Re-conocerse

Las cosas no valen sino lo que se las hace valer. Molière Muchas personas tienen hambre de reconocimiento, y muy pocas razonan la forma de alimentarse con los reconocimientos correctos y verdaderamente ...

Las cosas no valen

                sino lo que se las hace valer.

                Molière

Muchas personas tienen hambre de reconocimiento, y muy pocas razonan la forma de alimentarse con los reconocimientos correctos y verdaderamente necesarios.

Personas hambrientas, que perseveran motivados solamente por ese reconocimiento específico que difícilmente llega y que obligatoriamente termina por inmovilizarlos en su proceso personal. Personas hambrientas que padecen profundamente al no ser reconocidas después de haber puesto todo de sí mismas en lograr cualquier deber, proyecto o propósito. Personas hambrientas que terminan por creer que han dado demasiado, que no correspondía tanto esfuerzo, tanta entrega, personas que se sienten víctimas incluso después de haberse desafiado y vencido a sí mismas…. en esa búsqueda desesperada.
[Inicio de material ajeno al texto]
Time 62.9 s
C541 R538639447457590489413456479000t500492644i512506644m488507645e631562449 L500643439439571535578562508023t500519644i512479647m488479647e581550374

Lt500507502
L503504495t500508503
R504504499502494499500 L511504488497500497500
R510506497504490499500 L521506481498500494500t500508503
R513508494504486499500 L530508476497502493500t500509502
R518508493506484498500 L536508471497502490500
Y el problema como siempre expongo, no está en el otro, en aquel de quien se espera el reconocimiento, sino en uno mismo al no haberse planteado las metas, los objetivos, los retos, los desafíos y los éxitos correctamente. El problema está en pretender alimentarse de reconocimientos ajenos, el problema está en querer que otros reconozcan lo que ellos mismos no son capaces de valorar y reconocerse.
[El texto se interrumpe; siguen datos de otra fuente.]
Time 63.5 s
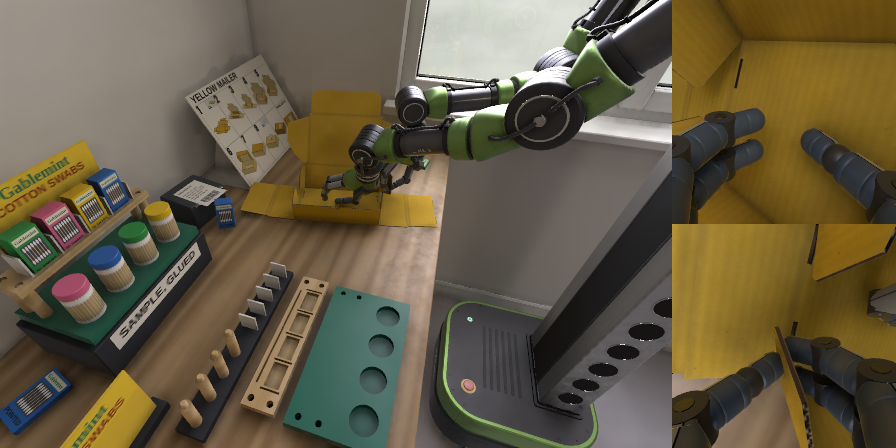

Buscan demasiado el reconocimiento ajeno y poco… muy poco el reconocimiento propio. Es ilógico depender tanto de los demás a nivel tan personal, por eso me resulta increíble que las motivaciones tengan que someterse al arbitrio de un externo… de un ajeno… del otro.

Sostengo una vez más, que nada tiene valor en sí mismo, el valor de cada cosa se lo da uno, uno mismo se educa en la perfección o en el fracaso, en la brillantez o en la medianería, uno mismo se inyecta la pasión y el desafío… o la apatía y el conformismo… uno mismo puede esperar que otros le reconozcan… o aprende a reconocerse a sí mismo, en sus aciertos y en sus errores.

Es de gravedad considerar que el valor personal se tase según otros lo valoren… es de gravedad esperar un reconocimiento ajeno como pauta para empoderarse y seguir adelante con ahínco. Es de gravedad que a los juicios ajenos se les otorgue el poder de sentenciar los propios esfuerzos realizados… es de gravedad pensar, creer y sentir que uno es el resultado de lo que otros ponderen según su personalísima visión y parámetros.

Siempre será preferible valorarse primero a uno mismo y reconocerse como el mejor, el mejor de lo que se pueda y quiera llegar a ser, simplemente, porque sólo uno mismo está al tanto del esfuerzo realizado, las renuncias exigidas, las pasiones implicadas, los miedos superados y también sólo uno mismo es el poseedor de ese éxito, de ese aprendizaje, de esa experiencia y con eso… debería de ser suficiente.

Hay que aprender a alimentarse de los reconocimientos verdaderamente necesarios. Los reconocimientos de otros, por mucho que se crea merecerlos no le competen y no son necesarios y, mucho menos, indispensables. Los reconocimientos habrán de nacer de uno mismo, y junto con los reconocimientos vendrá la motivación y viceversa; porque únicamente uno mismo debe de ser su propia competencia, su propio reto, su propia superación. Si usted mismo reconoce su valor, nada ni nadie podrá detenerlo, ningún comentario podrá afectar su desempeño ni su esfuerzo, y sobre todo, nadie tendrá la capacidad de minar sus sueños.

Es sencillo… uno sabe lo que vale una vez que reflexiona sobre quién era, quién deseaba ser y quién es hoy, uno hace conciencia de su potencial con base al logro de sus deseos, los propios… no los de nadie más… uno mismo vale por lo que se hace valer para sí mismo y para la vida de los demás. Por eso hoy le invito a reconocer su valor como persona única e irrepetible, a respetarse, automotivarse y autorreconocerse como el mejor todos los días… porque, finalmente, usted es la única persona que le acompañará por el resto de su vida.

¡Felices reconocimientos, felices motivaciones!